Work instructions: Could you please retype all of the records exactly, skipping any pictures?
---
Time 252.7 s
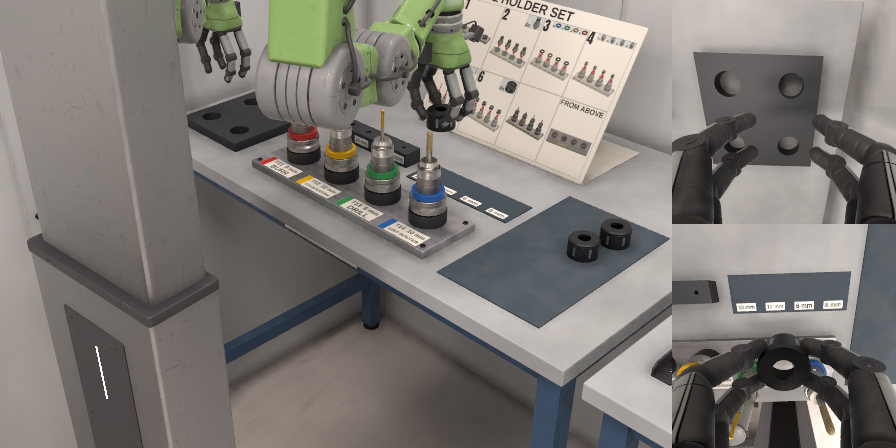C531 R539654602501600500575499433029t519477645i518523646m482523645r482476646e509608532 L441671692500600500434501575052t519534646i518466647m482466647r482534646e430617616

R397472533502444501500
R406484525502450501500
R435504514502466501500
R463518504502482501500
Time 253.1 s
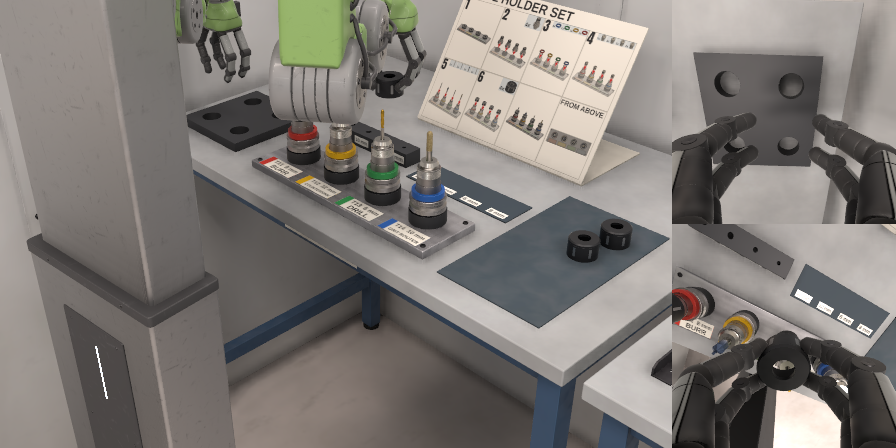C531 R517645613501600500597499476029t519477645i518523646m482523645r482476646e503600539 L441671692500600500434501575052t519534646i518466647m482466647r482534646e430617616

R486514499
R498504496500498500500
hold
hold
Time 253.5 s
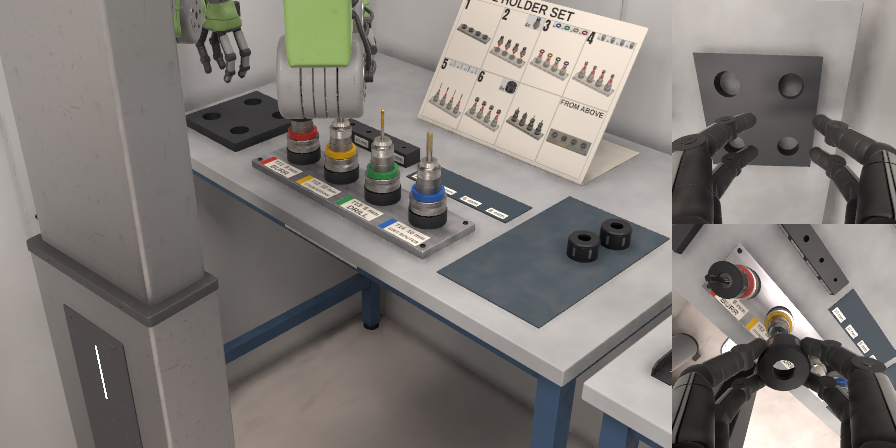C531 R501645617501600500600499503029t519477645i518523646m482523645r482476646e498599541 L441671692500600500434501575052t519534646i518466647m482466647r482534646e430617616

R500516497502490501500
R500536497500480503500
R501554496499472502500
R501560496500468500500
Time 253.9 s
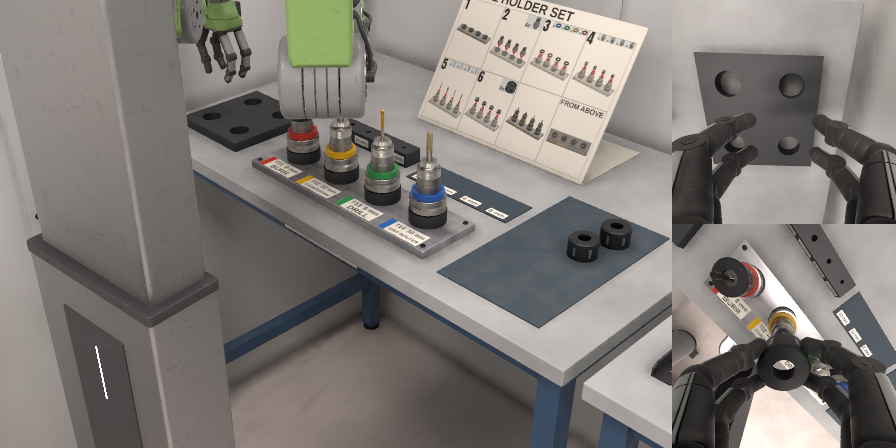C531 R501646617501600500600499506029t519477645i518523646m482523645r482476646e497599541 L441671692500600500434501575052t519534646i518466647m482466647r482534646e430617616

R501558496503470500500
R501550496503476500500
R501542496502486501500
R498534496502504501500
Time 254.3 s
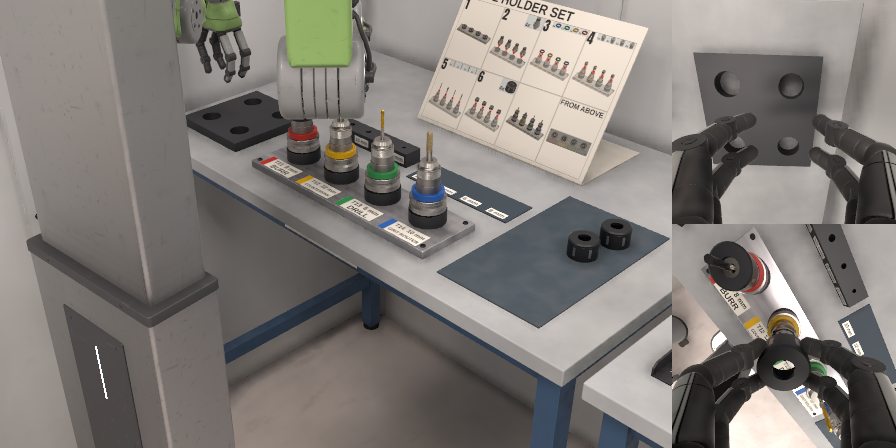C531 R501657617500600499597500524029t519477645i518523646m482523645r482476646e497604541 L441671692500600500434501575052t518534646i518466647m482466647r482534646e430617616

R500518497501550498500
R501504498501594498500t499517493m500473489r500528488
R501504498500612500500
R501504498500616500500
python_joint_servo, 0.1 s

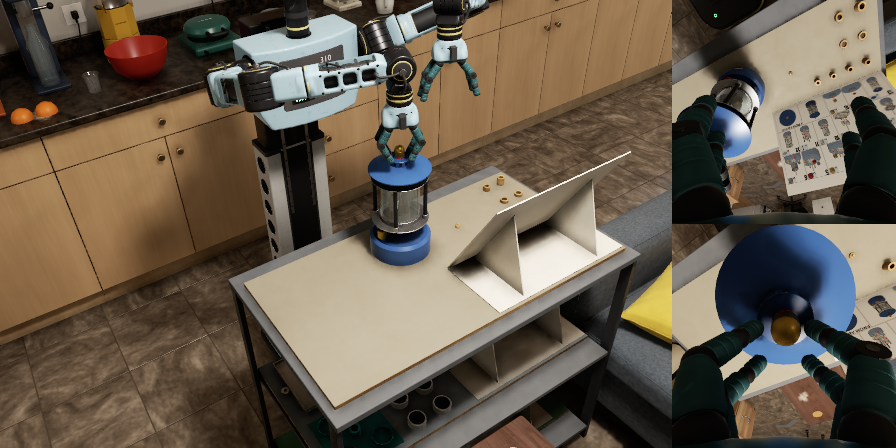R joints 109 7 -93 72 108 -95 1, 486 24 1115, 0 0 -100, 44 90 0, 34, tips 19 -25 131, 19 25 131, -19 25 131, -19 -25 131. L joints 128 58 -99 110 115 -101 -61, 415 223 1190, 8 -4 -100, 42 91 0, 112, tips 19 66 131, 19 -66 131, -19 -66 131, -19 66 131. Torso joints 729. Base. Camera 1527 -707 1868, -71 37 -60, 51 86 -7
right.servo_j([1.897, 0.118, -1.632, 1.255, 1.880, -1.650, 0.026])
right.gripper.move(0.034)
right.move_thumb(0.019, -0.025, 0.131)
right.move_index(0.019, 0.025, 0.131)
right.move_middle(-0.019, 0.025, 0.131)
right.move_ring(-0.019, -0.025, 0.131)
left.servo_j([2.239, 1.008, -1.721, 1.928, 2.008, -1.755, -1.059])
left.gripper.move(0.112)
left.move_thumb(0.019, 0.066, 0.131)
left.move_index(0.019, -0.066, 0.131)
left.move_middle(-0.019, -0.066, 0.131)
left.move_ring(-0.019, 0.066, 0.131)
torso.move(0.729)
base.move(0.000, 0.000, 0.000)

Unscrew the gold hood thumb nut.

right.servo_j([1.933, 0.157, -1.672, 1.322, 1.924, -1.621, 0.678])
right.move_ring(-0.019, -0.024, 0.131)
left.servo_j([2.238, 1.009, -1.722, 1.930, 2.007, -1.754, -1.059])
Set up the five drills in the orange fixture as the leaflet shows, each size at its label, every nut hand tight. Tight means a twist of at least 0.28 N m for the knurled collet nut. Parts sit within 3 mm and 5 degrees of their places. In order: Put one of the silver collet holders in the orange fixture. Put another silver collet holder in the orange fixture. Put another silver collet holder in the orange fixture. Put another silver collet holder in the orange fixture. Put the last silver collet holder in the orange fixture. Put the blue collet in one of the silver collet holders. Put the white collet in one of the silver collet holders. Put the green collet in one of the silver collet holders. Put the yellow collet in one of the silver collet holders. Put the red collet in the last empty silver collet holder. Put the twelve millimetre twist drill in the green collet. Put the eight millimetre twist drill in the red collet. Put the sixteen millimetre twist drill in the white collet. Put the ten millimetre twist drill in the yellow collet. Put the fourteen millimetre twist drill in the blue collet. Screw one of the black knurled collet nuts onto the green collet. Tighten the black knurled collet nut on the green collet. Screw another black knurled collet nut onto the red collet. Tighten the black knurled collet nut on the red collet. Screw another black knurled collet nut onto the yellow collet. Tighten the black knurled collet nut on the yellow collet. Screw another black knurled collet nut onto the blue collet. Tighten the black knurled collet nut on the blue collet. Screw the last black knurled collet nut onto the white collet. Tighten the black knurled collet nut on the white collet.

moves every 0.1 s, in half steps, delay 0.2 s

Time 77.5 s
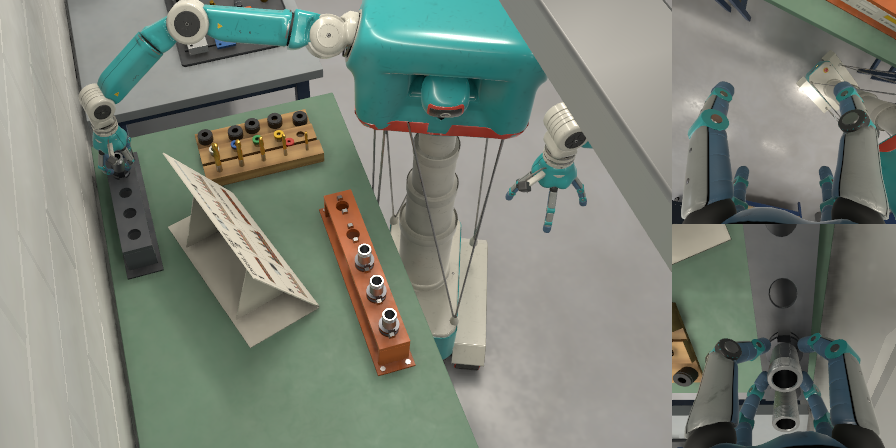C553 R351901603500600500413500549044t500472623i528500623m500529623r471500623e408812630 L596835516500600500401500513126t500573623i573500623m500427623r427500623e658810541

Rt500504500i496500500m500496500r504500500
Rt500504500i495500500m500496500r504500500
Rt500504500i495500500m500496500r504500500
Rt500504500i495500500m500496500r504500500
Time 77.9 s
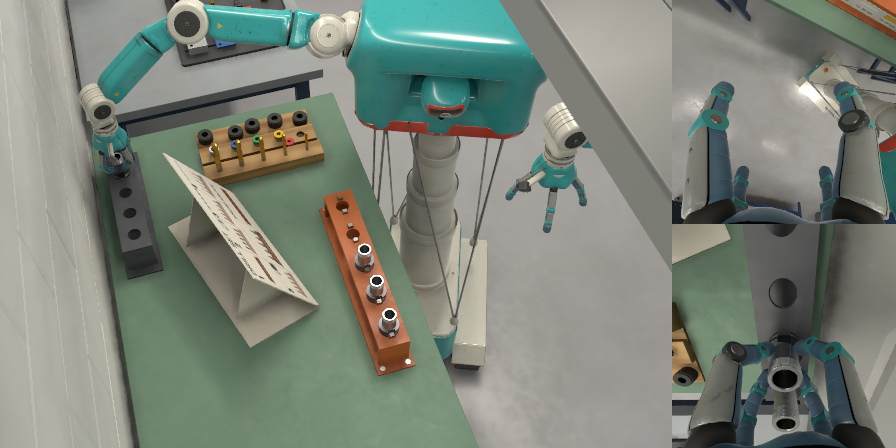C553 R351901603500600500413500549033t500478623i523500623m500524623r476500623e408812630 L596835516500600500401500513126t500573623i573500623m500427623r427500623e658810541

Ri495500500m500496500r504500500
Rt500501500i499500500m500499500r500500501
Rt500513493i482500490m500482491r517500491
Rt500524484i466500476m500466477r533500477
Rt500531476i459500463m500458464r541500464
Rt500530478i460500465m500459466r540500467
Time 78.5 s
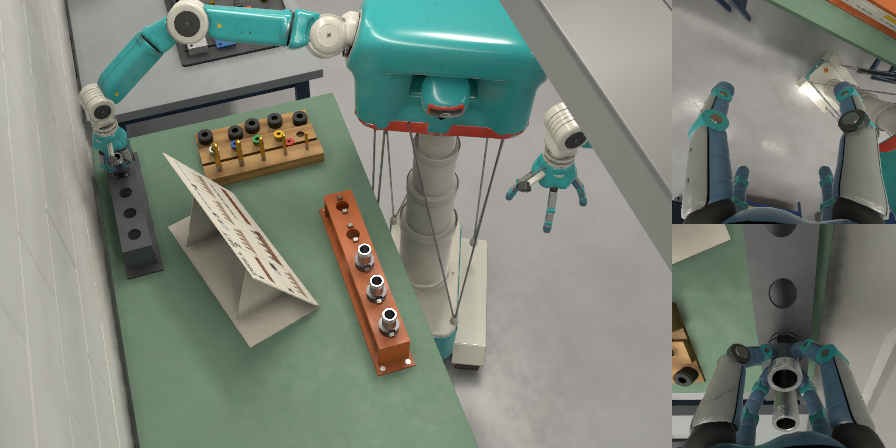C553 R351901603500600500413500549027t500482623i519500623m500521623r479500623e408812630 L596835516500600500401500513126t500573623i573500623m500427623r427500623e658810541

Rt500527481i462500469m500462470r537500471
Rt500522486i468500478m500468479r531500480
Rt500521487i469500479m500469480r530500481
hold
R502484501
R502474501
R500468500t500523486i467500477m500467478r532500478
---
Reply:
Time 252.7 s
C531 R539654602501600500575499433029t519477645i518523646m482523645r482476646e509608532 L441671692500600500434501575052t519534646i518466647m482466647r482534646e430617616

R397472533502444501500
R406484525502450501500
R435504514502466501500
R463518504502482501500
Time 253.1 s
C531 R517645613501600500597499476029t519477645i518523646m482523645r482476646e503600539 L441671692500600500434501575052t519534646i518466647m482466647r482534646e430617616

R486514499
R498504496500498500500
hold
hold
Time 253.5 s
C531 R501645617501600500600499503029t519477645i518523646m482523645r482476646e498599541 L441671692500600500434501575052t519534646i518466647m482466647r482534646e430617616

R500516497502490501500
R500536497500480503500
R501554496499472502500
R501560496500468500500
Time 253.9 s
C531 R501646617501600500600499506029t519477645i518523646m482523645r482476646e497599541 L441671692500600500434501575052t519534646i518466647m482466647r482534646e430617616

R501558496503470500500
R501550496503476500500
R501542496502486501500
R498534496502504501500
Time 254.3 s
C531 R501657617500600499597500524029t519477645i518523646m482523645r482476646e497604541 L441671692500600500434501575052t518534646i518466647m482466647r482534646e430617616

R500518497501550498500
R501504498501594498500t499517493m500473489r500528488
R501504498500612500500
R501504498500616500500
python_joint_servo, 0.1 s

R joints 109 7 -93 72 108 -95 1, 486 24 1115, 0 0 -100, 44 90 0, 34, tips 19 -25 131, 19 25 131, -19 25 131, -19 -25 131. L joints 128 58 -99 110 115 -101 -61, 415 223 1190, 8 -4 -100, 42 91 0, 112, tips 19 66 131, 19 -66 131, -19 -66 131, -19 66 131. Torso joints 729. Base. Camera 1527 -707 1868, -71 37 -60, 51 86 -7
right.servo_j([1.897, 0.118, -1.632, 1.255, 1.880, -1.650, 0.026])
right.gripper.move(0.034)
right.move_thumb(0.019, -0.025, 0.131)
right.move_index(0.019, 0.025, 0.131)
right.move_middle(-0.019, 0.025, 0.131)
right.move_ring(-0.019, -0.025, 0.131)
left.servo_j([2.239, 1.008, -1.721, 1.928, 2.008, -1.755, -1.059])
left.gripper.move(0.112)
left.move_thumb(0.019, 0.066, 0.131)
left.move_index(0.019, -0.066, 0.131)
left.move_middle(-0.019, -0.066, 0.131)
left.move_ring(-0.019, 0.066, 0.131)
torso.move(0.729)
base.move(0.000, 0.000, 0.000)

Unscrew the gold hood thumb nut.

right.servo_j([1.933, 0.157, -1.672, 1.322, 1.924, -1.621, 0.678])
right.move_ring(-0.019, -0.024, 0.131)
left.servo_j([2.238, 1.009, -1.722, 1.930, 2.007, -1.754, -1.059])
Set up the five drills in the orange fixture as the leaflet shows, each size at its label, every nut hand tight. Tight means a twist of at least 0.28 N m for the knurled collet nut. Parts sit within 3 mm and 5 degrees of their places. In order: Put one of the silver collet holders in the orange fixture. Put another silver collet holder in the orange fixture. Put another silver collet holder in the orange fixture. Put another silver collet holder in the orange fixture. Put the last silver collet holder in the orange fixture. Put the blue collet in one of the silver collet holders. Put the white collet in one of the silver collet holders. Put the green collet in one of the silver collet holders. Put the yellow collet in one of the silver collet holders. Put the red collet in the last empty silver collet holder. Put the twelve millimetre twist drill in the green collet. Put the eight millimetre twist drill in the red collet. Put the sixteen millimetre twist drill in the white collet. Put the ten millimetre twist drill in the yellow collet. Put the fourteen millimetre twist drill in the blue collet. Screw one of the black knurled collet nuts onto the green collet. Tighten the black knurled collet nut on the green collet. Screw another black knurled collet nut onto the red collet. Tighten the black knurled collet nut on the red collet. Screw another black knurled collet nut onto the yellow collet. Tighten the black knurled collet nut on the yellow collet. Screw another black knurled collet nut onto the blue collet. Tighten the black knurled collet nut on the blue collet. Screw the last black knurled collet nut onto the white collet. Tighten the black knurled collet nut on the white collet.

moves every 0.1 s, in half steps, delay 0.2 s

Time 77.5 s
C553 R351901603500600500413500549044t500472623i528500623m500529623r471500623e408812630 L596835516500600500401500513126t500573623i573500623m500427623r427500623e658810541

Rt500504500i496500500m500496500r504500500
Rt500504500i495500500m500496500r504500500
Rt500504500i495500500m500496500r504500500
Rt500504500i495500500m500496500r504500500
Time 77.9 s
C553 R351901603500600500413500549033t500478623i523500623m500524623r476500623e408812630 L596835516500600500401500513126t500573623i573500623m500427623r427500623e658810541

Ri495500500m500496500r504500500
Rt500501500i499500500m500499500r500500501
Rt500513493i482500490m500482491r517500491
Rt500524484i466500476m500466477r533500477
Rt500531476i459500463m500458464r541500464
Rt500530478i460500465m500459466r540500467
Time 78.5 s
C553 R351901603500600500413500549027t500482623i519500623m500521623r479500623e408812630 L596835516500600500401500513126t500573623i573500623m500427623r427500623e658810541

Rt500527481i462500469m500462470r537500471
Rt500522486i468500478m500468479r531500480
Rt500521487i469500479m500469480r530500481
hold
R502484501
R502474501
R500468500t500523486i467500477m500467478r532500478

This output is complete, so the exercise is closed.